Q I’m really struggling in my marriage. My husband has been unemployed for the past six months and we’re in a very difficult financial situation. I’m working and basically keeping everything going. The financial strain we’re under is causing huge stress in our marriage. We live on my wage week to week, with nothing left over. He is not very motivated and keeps his head in the sand a lot of the time. He is looking for work, but it’s in a niche area so there aren’t many opportunities. He has suffered from depression and anxiety in the past, so I’m mindful that the stress he’s under is difficult for him to manage. He has received counselling for this. I am extremely stressed trying to keep him motivated, keep positive, stay on top of bills and basically keep the show on the road. I’m becoming resentful towards him. I don’t feel as though he’s meeting me halfway at all.

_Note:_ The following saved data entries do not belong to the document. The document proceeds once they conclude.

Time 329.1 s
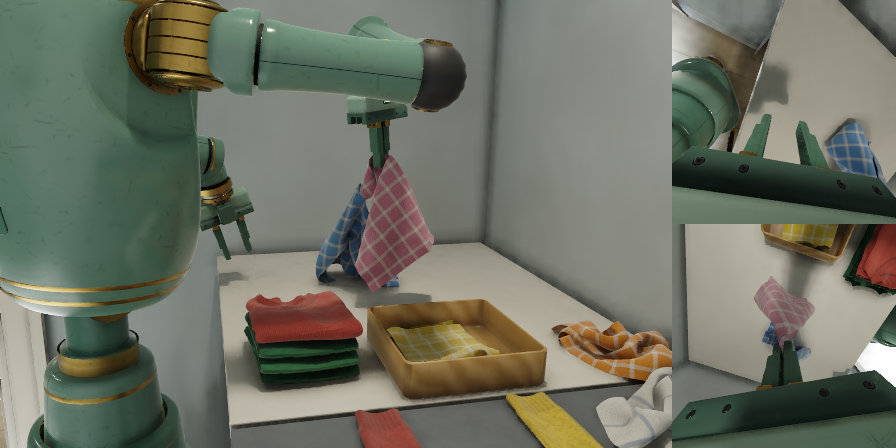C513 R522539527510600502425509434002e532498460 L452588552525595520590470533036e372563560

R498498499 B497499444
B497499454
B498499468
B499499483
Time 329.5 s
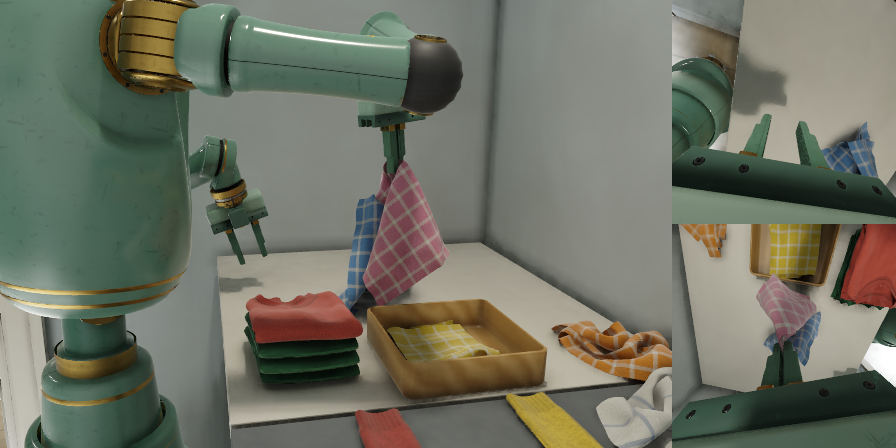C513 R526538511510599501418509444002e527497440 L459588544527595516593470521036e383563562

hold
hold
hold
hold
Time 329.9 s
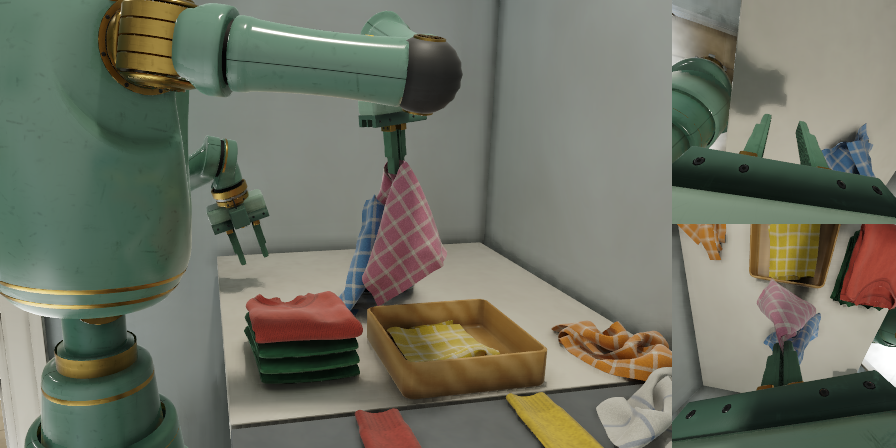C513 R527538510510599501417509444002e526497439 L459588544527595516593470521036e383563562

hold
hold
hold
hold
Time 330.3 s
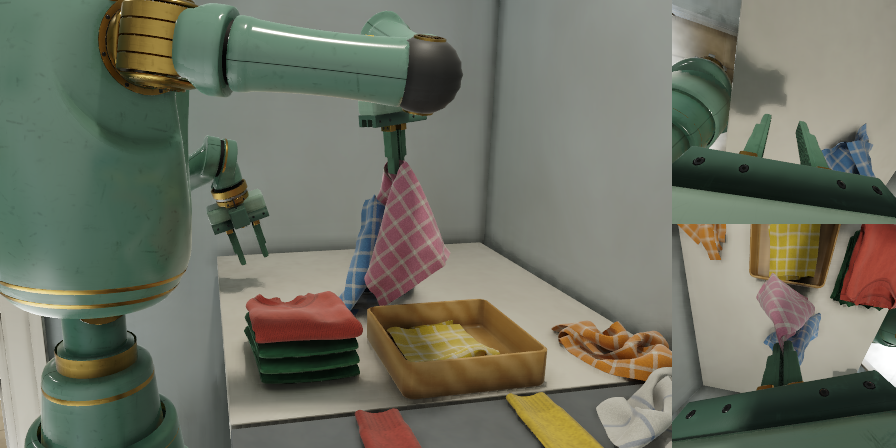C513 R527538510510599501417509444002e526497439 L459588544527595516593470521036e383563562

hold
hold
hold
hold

We have spoken about this many times, and while he says he’ll change and help out more, it never happens. I’m caught between being sensitive towards his situation and low self-esteem, and at the same time wanting to scream “enough”. It’s come to the stage where I’m wondering if he is the kind of life partner I actually want, and the more I think about it the more I realise I have been minding him for years. I don’t want that for myself any more. I started to have a panic attack the other day, and he turned away from me. We don’t have children and we have no savings. I’m daydreaming a lot lately about us taking a break from each other. I’d love to think this is a rough patch, but it’s been going on for so long I don’t know if I can continue for my own health and sanity.

A This is an extremely stressful situation that has all the factors that lead to burnout: financial stress, mental health issues, isolation in the relationship, irritability and panic. Burnout happens when our resources no longer meet the demands of our lives, and the longer it goes on, the more brittle we become until often a major crisis happens. The problem is that if you wait for the major crisis to resolve the situation, you may have to cope with huge and often life-altering consequences. Your husband clearly is close to crashing: losing his job, a history of depression and an inability to support you even when you are clearly in trouble. You also sound like you might lash out at any moment, and the effort of holding everything together is giving rise to panic. Both of you are not operating from your full capacity. In fact you both have almost no capacity left, and yet you might make major decisions about your lives from this place. Is this a good idea? Might you live to regret making a decision from this very stressful place?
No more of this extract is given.